Робеспьер, такой же вялый и неподвижный, как и Сен-Жюст, теперь, казалось, сбросил оцепенение и готовился действовать. Глаза его лихорадочно блестели, но тон голоса по-прежнему оставался нерешительным.
– От чьего имени? – с сомнением спросил он, оглядывая сидящих за столом соратников.
Этот простой вопрос вызвал почти замешательство: Леба и Огюстен Робеспьер переглянулись, Пейян хмыкнул, Флерио удивленно воззрился на Неподкупного, и лишь один Кутон не смутился:
– Разумеется, от имени Конвента.
– Действительно, – радостно воскликнул Леба, – разве мы сами не составляем Конвент, разве он не там, где нходимся мы? Остальные всего лишь мятежники!
– Остальные всего лишь мятежники, – как эхо повторил Кутон.
– Я думаю, воззвание надо подписать от имени французского народа, – вдруг как-то вяло произнес Робеспьер и нерешительно посмотрел на друзей, словно ища поддержки.
Его поняли.
– Ты как всегда прав, Максимилиан! Если Конвент предал нас, если он весь против нас, значит, Конвента больше не существует! Отныне только Мы представляем народ Франции!

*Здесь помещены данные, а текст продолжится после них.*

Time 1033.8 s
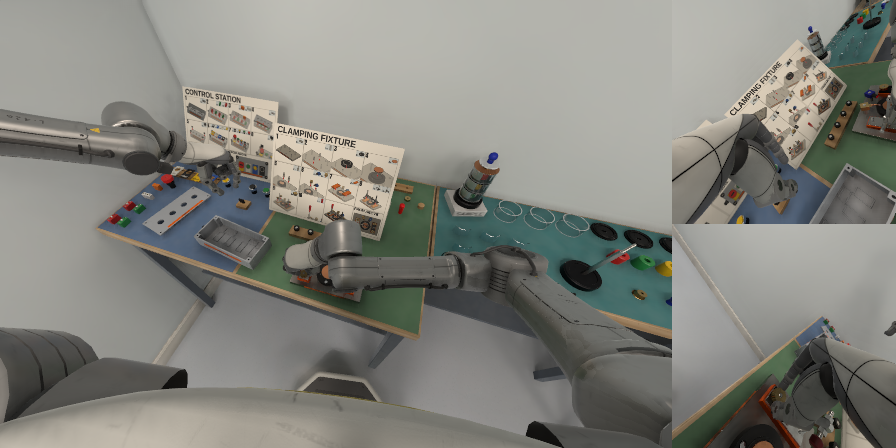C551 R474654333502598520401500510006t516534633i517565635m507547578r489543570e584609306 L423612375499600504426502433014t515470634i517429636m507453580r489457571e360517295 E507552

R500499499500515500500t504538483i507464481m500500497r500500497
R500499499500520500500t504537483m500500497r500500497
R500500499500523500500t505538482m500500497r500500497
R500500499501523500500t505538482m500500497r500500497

Это Огюстен. Но не его, не его слова, не слова брата ждал Робеспьер.
– И если Конвент восстал против Республики, то народ Франции восстанет против Конвента. Потому что на нашей стороне весь народ города Парижа! – неожиданно поддержал Огюстена Пейян.
Щека Робеспьера снова дернулась в нервном тике, и он решился посмотреть, наконец, на Сен-Жюста. На этот раз тот не отвел глаза. «Да, сказали они, пятьсот депутатов и пять, пятьсот против пяти – истинно революционная арифметика, но, Максимилиан, ты же сам не способен поверить в нее…»
Не нужно никому и ничему верить, – вдруг приказал он себе. – Все очень просто. Просто, потому что подчинятся тому, кто будет завтра победителем… кто бы ни победил. А победит тот, кого поддержит народ Парижа (Не «народ» – «толпа», – вновь поправил он себя). А этот ничего не понимающий народ, народ Эбера и Шометта, народ кордельеров и народ Дантона, не способен понять, что же двигало нами, рыцарями Царства Добродетели. Посмотри в окно, Максимилиан, где он, твой державный народ, много ли там наших защитников? Это мы – кучка мятежников, пятеро против пятисот в представительстве великого народа, который восстал против нас. Ты почувствовал сегодня его ненависть в Конвенте. Эта ненависть… Они ненавидят нас, потому что не понимают. И поэтому мы обречены. И поэтому невозможно бороться…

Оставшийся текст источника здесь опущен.